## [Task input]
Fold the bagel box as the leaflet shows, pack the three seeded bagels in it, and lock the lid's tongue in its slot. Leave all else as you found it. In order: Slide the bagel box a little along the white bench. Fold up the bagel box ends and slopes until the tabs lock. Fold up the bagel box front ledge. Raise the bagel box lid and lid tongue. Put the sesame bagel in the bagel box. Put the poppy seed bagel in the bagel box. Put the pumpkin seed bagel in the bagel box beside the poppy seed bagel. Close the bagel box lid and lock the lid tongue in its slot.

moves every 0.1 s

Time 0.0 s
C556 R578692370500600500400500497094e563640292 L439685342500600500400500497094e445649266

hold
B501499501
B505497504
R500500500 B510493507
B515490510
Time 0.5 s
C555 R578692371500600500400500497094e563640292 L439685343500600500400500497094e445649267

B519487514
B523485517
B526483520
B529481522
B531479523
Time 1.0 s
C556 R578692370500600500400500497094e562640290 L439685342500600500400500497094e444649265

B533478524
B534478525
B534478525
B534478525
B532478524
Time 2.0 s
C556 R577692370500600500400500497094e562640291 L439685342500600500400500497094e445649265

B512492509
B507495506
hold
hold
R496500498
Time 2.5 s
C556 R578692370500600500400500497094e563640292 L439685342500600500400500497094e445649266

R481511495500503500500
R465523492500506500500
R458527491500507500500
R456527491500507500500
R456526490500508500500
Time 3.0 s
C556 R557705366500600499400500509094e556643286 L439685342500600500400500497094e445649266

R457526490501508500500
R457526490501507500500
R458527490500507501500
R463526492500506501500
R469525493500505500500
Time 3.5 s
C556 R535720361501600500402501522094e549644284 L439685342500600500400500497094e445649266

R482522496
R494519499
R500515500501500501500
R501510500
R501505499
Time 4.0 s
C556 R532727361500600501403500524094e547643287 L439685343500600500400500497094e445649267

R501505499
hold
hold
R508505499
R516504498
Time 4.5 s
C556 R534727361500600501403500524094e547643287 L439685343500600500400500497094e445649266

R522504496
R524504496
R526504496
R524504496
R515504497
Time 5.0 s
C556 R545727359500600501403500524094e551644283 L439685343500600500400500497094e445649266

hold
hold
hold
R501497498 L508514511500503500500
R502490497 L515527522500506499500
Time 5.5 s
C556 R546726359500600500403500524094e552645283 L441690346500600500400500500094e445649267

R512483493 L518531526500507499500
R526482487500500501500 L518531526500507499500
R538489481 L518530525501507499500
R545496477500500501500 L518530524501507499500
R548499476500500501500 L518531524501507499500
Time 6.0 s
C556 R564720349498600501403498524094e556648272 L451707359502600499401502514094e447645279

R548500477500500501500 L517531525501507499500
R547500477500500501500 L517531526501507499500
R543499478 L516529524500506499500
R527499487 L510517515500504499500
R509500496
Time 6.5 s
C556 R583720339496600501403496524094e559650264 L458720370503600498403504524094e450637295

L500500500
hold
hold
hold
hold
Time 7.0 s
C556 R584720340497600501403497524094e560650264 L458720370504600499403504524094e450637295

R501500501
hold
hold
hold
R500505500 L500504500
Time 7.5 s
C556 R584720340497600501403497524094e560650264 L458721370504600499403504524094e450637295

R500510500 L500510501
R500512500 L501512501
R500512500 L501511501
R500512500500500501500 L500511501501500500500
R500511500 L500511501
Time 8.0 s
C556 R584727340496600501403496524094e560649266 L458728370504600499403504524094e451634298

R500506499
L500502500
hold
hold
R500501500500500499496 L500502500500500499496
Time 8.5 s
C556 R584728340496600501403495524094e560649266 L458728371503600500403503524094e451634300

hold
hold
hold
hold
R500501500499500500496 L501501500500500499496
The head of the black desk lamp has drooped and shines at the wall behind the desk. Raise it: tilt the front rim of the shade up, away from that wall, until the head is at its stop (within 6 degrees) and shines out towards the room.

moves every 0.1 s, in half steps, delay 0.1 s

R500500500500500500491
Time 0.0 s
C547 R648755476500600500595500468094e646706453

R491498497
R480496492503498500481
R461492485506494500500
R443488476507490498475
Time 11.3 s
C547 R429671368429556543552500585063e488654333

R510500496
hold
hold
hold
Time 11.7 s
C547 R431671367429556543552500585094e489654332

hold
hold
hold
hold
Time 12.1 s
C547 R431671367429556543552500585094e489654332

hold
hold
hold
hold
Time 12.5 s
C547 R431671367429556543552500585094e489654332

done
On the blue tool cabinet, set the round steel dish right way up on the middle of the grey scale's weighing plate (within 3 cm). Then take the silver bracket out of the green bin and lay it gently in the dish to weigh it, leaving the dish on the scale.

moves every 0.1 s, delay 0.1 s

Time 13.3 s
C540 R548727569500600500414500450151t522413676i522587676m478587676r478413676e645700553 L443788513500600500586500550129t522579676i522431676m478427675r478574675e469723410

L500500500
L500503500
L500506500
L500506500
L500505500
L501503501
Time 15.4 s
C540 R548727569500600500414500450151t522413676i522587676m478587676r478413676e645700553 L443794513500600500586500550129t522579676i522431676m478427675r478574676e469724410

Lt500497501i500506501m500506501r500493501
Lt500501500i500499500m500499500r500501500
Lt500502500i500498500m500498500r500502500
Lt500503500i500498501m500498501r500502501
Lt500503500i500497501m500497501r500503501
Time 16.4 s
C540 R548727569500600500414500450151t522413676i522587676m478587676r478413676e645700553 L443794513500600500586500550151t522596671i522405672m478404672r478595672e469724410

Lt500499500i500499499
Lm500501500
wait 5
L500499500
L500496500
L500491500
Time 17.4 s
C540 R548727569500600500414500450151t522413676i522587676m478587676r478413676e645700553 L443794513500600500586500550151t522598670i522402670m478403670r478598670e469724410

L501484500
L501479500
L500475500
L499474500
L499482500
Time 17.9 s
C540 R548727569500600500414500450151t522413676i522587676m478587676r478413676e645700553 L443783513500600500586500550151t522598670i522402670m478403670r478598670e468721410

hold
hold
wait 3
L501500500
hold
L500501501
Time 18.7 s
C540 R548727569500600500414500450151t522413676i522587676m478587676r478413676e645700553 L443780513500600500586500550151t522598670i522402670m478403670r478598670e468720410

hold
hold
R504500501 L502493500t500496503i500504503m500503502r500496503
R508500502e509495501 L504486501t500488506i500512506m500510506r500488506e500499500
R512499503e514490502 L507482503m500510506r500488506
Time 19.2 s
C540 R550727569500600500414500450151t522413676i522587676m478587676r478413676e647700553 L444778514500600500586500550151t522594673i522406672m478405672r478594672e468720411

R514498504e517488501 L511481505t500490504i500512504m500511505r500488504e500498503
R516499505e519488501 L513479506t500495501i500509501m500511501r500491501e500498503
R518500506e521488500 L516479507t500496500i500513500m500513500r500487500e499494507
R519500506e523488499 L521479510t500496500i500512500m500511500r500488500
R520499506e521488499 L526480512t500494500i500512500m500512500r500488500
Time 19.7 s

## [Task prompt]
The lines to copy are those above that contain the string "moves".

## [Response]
moves every 0.1 s
moves every 0.1 s, in half steps, delay 0.1 s
moves every 0.1 s, delay 0.1 s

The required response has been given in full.